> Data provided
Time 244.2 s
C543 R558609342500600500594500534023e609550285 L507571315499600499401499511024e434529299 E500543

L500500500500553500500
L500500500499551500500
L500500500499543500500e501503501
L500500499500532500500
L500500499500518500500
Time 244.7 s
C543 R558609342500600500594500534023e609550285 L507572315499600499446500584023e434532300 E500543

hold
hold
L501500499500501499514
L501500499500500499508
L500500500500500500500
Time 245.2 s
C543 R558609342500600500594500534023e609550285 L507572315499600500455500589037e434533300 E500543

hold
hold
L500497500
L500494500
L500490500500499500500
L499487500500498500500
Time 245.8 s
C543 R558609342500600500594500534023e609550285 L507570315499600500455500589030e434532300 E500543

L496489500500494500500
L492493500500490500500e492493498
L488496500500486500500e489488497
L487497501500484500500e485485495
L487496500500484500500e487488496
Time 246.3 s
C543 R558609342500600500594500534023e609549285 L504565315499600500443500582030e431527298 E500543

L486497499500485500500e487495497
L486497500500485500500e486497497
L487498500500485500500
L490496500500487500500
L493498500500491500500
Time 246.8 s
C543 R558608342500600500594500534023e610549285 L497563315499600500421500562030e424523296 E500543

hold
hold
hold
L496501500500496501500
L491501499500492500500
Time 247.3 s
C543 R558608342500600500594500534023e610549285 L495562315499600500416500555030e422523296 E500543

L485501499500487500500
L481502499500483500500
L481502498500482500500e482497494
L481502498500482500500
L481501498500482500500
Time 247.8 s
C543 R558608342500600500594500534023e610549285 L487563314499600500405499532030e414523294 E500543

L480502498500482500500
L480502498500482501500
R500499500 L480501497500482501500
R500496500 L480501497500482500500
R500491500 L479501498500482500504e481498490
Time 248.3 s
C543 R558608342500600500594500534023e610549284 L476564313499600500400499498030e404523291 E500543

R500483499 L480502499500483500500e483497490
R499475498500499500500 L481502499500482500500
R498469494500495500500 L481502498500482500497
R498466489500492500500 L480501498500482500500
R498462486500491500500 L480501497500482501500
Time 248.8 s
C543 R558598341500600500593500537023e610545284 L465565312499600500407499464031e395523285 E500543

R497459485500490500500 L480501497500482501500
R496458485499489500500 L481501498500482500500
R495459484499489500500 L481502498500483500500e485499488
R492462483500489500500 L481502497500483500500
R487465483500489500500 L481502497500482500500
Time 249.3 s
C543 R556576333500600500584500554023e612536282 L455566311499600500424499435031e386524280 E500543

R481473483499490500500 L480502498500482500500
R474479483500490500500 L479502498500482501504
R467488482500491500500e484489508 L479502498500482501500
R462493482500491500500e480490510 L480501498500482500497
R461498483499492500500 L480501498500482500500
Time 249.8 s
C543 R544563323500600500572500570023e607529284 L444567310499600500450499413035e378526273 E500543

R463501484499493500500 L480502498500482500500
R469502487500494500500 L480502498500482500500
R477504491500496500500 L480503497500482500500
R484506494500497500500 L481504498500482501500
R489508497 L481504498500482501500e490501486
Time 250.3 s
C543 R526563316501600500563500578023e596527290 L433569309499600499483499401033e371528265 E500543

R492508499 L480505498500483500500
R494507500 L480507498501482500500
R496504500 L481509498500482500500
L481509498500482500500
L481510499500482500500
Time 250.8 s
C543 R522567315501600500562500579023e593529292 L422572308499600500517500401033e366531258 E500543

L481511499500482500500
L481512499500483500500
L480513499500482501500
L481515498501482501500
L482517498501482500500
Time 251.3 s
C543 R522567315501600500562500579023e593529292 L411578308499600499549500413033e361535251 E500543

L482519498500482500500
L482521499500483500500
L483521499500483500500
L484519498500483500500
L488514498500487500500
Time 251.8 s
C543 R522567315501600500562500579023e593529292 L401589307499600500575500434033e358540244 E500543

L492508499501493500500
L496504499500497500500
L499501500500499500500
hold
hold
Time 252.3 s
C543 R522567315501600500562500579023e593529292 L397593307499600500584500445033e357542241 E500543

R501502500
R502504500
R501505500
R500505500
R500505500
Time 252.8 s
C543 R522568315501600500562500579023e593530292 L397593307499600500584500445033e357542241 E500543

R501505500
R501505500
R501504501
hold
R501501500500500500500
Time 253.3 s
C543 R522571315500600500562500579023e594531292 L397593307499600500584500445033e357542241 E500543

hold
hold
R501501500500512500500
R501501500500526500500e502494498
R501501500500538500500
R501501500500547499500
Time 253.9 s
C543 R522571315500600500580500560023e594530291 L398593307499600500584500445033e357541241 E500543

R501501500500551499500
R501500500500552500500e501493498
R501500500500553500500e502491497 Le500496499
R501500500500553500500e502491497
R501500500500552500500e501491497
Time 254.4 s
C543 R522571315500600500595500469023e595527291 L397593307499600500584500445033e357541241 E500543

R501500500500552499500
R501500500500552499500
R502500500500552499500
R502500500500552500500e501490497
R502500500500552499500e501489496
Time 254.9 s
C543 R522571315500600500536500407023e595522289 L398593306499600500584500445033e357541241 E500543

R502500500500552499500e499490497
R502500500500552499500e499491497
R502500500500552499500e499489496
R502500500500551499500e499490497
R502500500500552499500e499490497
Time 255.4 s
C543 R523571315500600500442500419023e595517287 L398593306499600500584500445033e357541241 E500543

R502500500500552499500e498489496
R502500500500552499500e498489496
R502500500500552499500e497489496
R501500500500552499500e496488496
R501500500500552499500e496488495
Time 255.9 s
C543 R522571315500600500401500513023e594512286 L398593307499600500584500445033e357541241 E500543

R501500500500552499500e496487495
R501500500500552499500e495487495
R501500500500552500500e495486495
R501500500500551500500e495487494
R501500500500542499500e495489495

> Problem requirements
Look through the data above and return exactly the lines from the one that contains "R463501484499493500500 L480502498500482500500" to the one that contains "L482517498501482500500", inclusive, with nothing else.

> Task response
R463501484499493500500 L480502498500482500500
R469502487500494500500 L480502498500482500500
R477504491500496500500 L480503497500482500500
R484506494500497500500 L481504498500482501500
R489508497 L481504498500482501500e490501486
Time 250.3 s
C543 R526563316501600500563500578023e596527290 L433569309499600499483499401033e371528265 E500543

R492508499 L480505498500483500500
R494507500 L480507498501482500500
R496504500 L481509498500482500500
L481509498500482500500
L481510499500482500500
Time 250.8 s
C543 R522567315501600500562500579023e593529292 L422572308499600500517500401033e366531258 E500543

L481511499500482500500
L481512499500483500500
L480513499500482501500
L481515498501482501500
L482517498501482500500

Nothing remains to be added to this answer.